Continuing from the last entry, on the subject of teaching, someone wrote this to me in an email:
Oh, and you could ask them leading questions! Doesn’t matter if you answer them yourself, because you’d have made your kids start to think. Nevermind if students think you’re just answering your own questions. I find questions are good ‘flags’ for what’s important.
This had never occurred to me before. I have been trying to make sure that someone else answers my questions. I fear that if I answer my own questions, and especially if I get in the habbit of doing so, the girls will get lazy knowing that I am going to do it, and they will not engage their own brains. I have the feeling at the moment that I am asking them to do something they are completely unused to: answering questions to which they have not rehersed the correct answer from their notes. It involves thinking. I have told them to answer saying “I’m not sure but I think …”, and I have tried to make sure I appreciate every answer equally since I am happy to get wrong answers. The thing I like best is answers that reveal thought, whether right or wrong.

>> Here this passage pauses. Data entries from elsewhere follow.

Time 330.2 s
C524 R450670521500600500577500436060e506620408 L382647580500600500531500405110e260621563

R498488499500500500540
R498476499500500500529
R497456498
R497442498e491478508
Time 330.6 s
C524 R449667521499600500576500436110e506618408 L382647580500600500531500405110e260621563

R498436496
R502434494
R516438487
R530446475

So I ask you, reader, do you think its would be helpful for me to answer my own questions? Pleased leave a comment on this entry and let me know what you think.
This morning I used an old teaching trick: ask the same question as a few minutes ago but in a different way. I had asked “What is a GET request” in the context of Javascript and the world-wide web. Nobody answered. I asked if they had done this in earlier lessons — they have all done web design classes at least, where they ought to have mentioned this subject. I was still not sure. I asked if anyone had heard of the GET request and three ladies put up their hands nervously to half-mast as if to say “yes I have done it but I am not prepared to answer an question on it”. So I drew a couple of computers on the boad, and a cloud for the internet. Labled them client and server and asked what the software was called on each of them. Then I described the fact that the browser software on the client sends a request to the server software asking for a particular web page, and the server sends the HTML content of that page back to the browser so it can render it on the screen. I drew arrows accross the cloud for the request and the html response. Then I pointed to the request arrow and asked “What is this called?”, pause, “What is the name we give to the request the browser sends to the server?”. Long pause. So I told them that I had just re-asked a question from earlier in a different way. One of them got it and promptly put up her hand. She smiled when she answered: “the GET request”.
It feels like a psychological game; as if were I to answer my own question they would just sit and stare blankly at me. So far I have been adamant about answers to questions. Each time, after rephrasing a question a couple of times and looking expectaltly at the class, I will pause in silence and watcht them tryint to avoid eye-contact with me. Then I will tell them what I see (that they are trying to avoid my eyes) and state that this is not goging to help and then ask the question again. These sielnt pauses could go on for ages. They simply will not answer. So it becomes a battle of wills. I have taken to calling out names from the register and asking for answers, just as a way of getting things going again, or else we would spend most of the lesson in silence. And I have been doing it to establish the precident that my questions are to be taken seriously and to be answered. I am hoping that in this way they will be more inclined to answer in future. I fear that by answering my own questions I will undermine my own seriousness in future.
But maybe there is something in it. Maybe it would work: make them think, internally, even if they aren’t brave enough to answer voluntarily. Before I try it, as a technique, I want to know what you guys think.